McCutchan knew the two students who died, though not well.

"Tanya was in my French class and I knew her from volleyball and I knew her little sister too," she said. "I knew Robert from several years ago .... It really makes you question. Is this supposed to happen to kids in our life? Death is a natural. But it seems completely unnatural for a place like this."

Besides the anxiety that has permeated the campus, Blaine White, a Folsom High School counselor, has had to help deal with the grief. This week, he met with friends rocked by the death of Edsall, a young woman who excelled in art classes and worked as an assistant in the school office.

"Some students in grief seem to say it seems like everyone's dying," said White, who added that kids in particular who have lost family members in recent years have taken the events quite hard. "Quite a few have suffered some other loss. This triggers that recent grief. And it's scary to them."

School registrar Pam Hardenbrook, mother of two students, Lisa, 18, and Kelly, 16, said her daughters and most students "are not panicked," yet "are concerned for their friends." But their parents may be another story.

"I think it's harder on some of the parents than the kids," she said. "They're just really reacting strongly."

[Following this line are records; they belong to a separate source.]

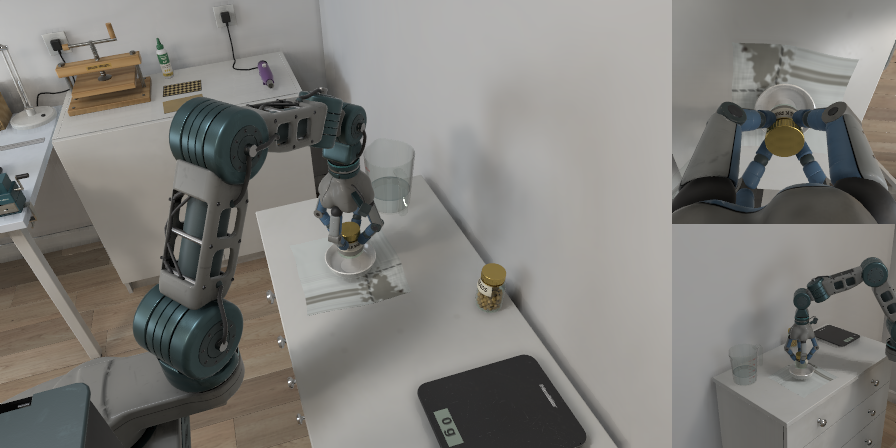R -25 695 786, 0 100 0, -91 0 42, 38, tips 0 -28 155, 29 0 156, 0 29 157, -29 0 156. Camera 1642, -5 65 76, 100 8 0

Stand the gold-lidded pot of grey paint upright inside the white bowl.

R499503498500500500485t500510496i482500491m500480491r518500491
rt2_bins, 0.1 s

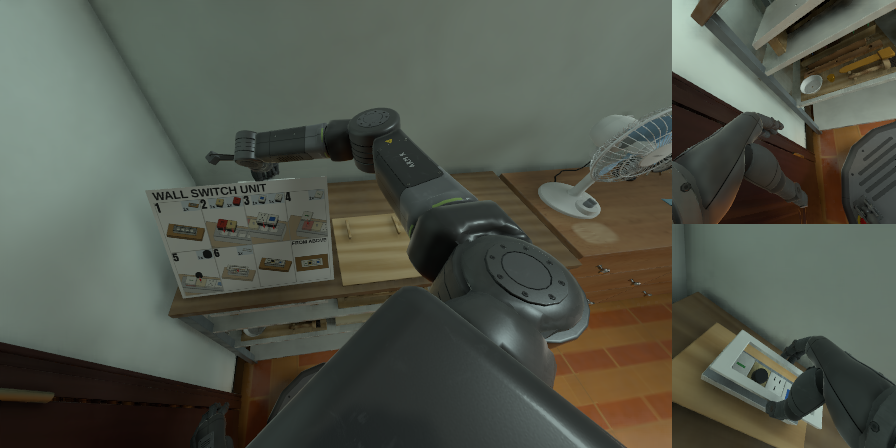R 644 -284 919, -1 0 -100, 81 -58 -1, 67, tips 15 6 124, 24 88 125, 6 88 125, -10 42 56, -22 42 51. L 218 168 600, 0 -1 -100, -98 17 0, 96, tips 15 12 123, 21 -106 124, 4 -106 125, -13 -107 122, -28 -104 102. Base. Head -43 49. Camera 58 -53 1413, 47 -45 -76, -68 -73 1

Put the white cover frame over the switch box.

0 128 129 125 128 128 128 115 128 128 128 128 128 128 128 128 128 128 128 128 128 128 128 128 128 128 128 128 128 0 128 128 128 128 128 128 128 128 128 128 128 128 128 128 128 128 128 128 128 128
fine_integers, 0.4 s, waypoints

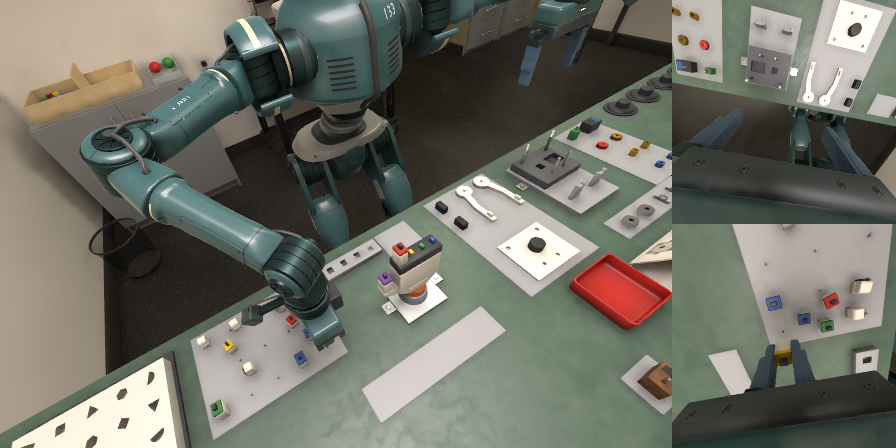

Principal Jill Solberg said "close to 100 percent" of students on campus were taking the antibiotic. A few declined for religious reason or if they had taken the same antibiotic in recent days.

Some of the kids did their best to make light of it all.

I'm gonna freak," one girl exclaimed to her friends when a nurse told her she couldn't have a Coke at lunchtime because caffeine wasn't allowed with the antibiotic. And two boys anxiously slapped palms after taking the pill. "I don't like this, dude," one said.

"It's weird taking this pill because two people have died," said Peter Kroff, an 18-year-old senior. "They didn't have this chance."